No tenderer hands could have given the Daphne's master and mate to the sea; no voice could have bespoken their souls a kinder journey than the stranger who shrouded and weighted them. He sent them away with a prayer and a heartfelt farewell that a friend who had known them and loved them a lifetime might have breathed.

Paul was near breaking down when it came to the parting with William Elston. Among the papers scattered around the lad he found the first page of a letter which the boy had started to his mother on the day after the Daphne had put out from Sydney. That was the day after Christmas.

"I'll be home in England—merry England—with you next Christmas, mother mine——"

That was as much as he could read. He put the crumpled sheet in the dead boy's hands where he had already folded a photograph which had hung over the berth. It was a picture of a simple vine-covered cottage such as are to be met in the byways of villages and towns throughout England. Clusters of roses peeped and seemed to nod over a hawthorn hedge in the foreground. A collie stood at the gate, head lifted, ears cocked, and muzzle searching the distance as at a master's coming. On the back of the photograph was written in the hand which had kept the log: "My Sussex Home.

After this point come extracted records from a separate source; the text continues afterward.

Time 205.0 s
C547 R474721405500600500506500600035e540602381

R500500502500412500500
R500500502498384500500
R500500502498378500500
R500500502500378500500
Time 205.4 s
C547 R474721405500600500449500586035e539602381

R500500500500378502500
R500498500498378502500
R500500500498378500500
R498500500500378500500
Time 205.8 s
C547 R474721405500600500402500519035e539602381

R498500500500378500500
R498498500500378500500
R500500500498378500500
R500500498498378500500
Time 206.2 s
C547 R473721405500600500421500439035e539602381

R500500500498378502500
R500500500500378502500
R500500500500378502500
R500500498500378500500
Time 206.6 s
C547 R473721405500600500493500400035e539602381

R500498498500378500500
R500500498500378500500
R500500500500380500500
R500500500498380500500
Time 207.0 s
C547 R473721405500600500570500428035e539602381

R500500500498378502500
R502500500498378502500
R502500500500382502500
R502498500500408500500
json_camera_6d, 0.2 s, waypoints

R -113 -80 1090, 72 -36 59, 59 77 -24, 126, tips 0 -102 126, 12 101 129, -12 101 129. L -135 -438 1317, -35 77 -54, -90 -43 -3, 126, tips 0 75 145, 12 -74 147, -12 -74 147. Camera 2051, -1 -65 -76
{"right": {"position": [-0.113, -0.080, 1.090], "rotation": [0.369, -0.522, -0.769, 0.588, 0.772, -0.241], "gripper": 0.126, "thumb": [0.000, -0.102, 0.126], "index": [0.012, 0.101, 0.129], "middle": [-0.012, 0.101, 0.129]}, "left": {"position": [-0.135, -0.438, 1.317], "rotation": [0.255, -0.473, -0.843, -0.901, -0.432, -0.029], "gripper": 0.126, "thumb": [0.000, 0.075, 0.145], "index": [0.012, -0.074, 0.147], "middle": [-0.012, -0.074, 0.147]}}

"'In a fair ground—in a fair ground—
Yea, Sussex by the sea!'"

While the mystery which Paul met at every turn beckoned him on in pursuit of it, he was careful to guard against giving any time except to necessary things. He was compelled to give his attention to the donkey boiler and galley fires forward as well as keep an eye on the sun's ascension toward noon. The Daphne's position was the most important thing to be ascertained. To this end he searched high and low for a sextant. The mate's was missing; the skipper's, too. He found McGavock's empty case in a corner of the chart room, where it had been thrown and smashed. A mercurial barometer lay crushed beside it. Nor could he discover the sailing chart of the bark's present voyage nor any other chart of the Pacific.

Abaft the companionway staircase he came upon a room which had escaped his attention before. It opened upon a short alleyway into the lazarette. Here were stowed the ship's slop stores. A door on the left hand, as one went aft, led into the skipper's room. He had noticed it when he had returned to get the ulster for Emily. Immediately opposite was the entrance to a snug bathroom.

Paul took advantage immediately of his discovery of the slop stores to levy upon them for an outfit of clothing and shoes. When he had found how plentiful was the vessel's supply of water he had vanquished the dust and grime of his venture into the fore hold. The touch of the fresh clothing, rough though it was, was pleasant. It was a link with the world again.

The while he dressed in the bathroom he observed many things which told of a woman's presence—articles of the toilet too fine and dainty for a man's use. A leather traveling dressing case lay on a small stand. It contained a silver-mounted assortment of brushes and screw-top bottles. He paused to examine them for a marking. There was none but the English Sterling impression. Another thing which indicated to him that this room had known a woman's presence was a tiny fern basket which swung over the bath. Similar baskets hung in the skylight of each saloon and from the ceiling in the skipper's room. These meant a woman's watchfulness and tender care. Men who live and die by the sea know no green-growing things; no flowers. The sea gives no flowers to its children; no sweet odors for memory. It has gardens, but they are scentless and one may enter them only when life is done. So perhaps it is just as well that its flora is without fragrance.

At one moment Paul was convinced that a woman had been in the Daphne but recently: the next he doubted it. He did not wish to think that she had been carried off in those small boats. The thought sickened him.